Native Americans are a proud, strong and spiritual people. They

managed to keep their powerful narrative alive long after the western

“settlers” invaded their lives. Somehow through discrimination,

assimilation, war, disease, starvation, and forced relocation they managed

to hold on to their beliefs, passed down from generation to generation.

Their holistic approach to life and the planet itself has helped them to

survive the atrocities of the frontier mentality.

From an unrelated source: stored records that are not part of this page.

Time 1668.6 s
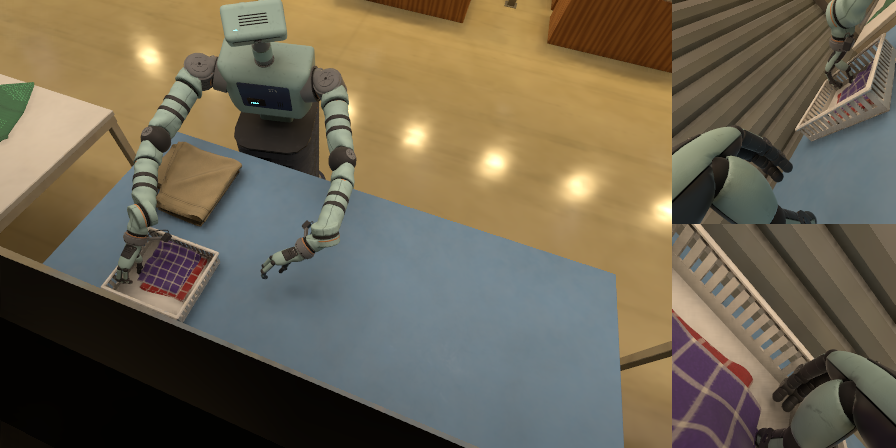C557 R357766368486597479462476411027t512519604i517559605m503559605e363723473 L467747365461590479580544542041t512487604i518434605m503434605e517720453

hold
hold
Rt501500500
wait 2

While historians continue to debate the official beginning of the

American West, as well as the reasons for the expansion itself, there is no

argument that the American Indian paid the price of the westward

movement. This constant movement west through the land, and the

subjugation of the people there in is what many would see as first the

settlement narrative, then later as the frontier narrative. This is a story

characterized by its euro and anthro-pocentrism. These narratives were put

at odds with the more egalitarian, environmental, posterity and spiritually

centered less linear native narrative


In her book,” The Legacy of Conquest, The Unbroken Past of the

American West,” Patricia Nelson Limerick, describes the popular image of

the Western Frontier as our own "creation myth.” She links this creation

myth with slavery. "The subject of slavery was the domain of serious

scholars and the occasion for sober national reflection: the subject of

conquest was the domain of mass entertainment and the occasion for

lighthearted national escapism. The dominant feature of Western conquest

remained "adventure.” (19) " In Western paintings, novels, movies, and

television shows, those stereotypes were valued precisely because they

offered an escape from modern troubles. "Children happily played cowboys

and Indians, but stopped short of “masters and slaves." This kind of

thought experiment, is illuminating. We think nothing of children playing as

these cultural icons; but just imagine how horrified we world be to see

children acting out the murder and enslavement of Africans. This is the

recreation of our founding myth, we came we saw, and we conquered.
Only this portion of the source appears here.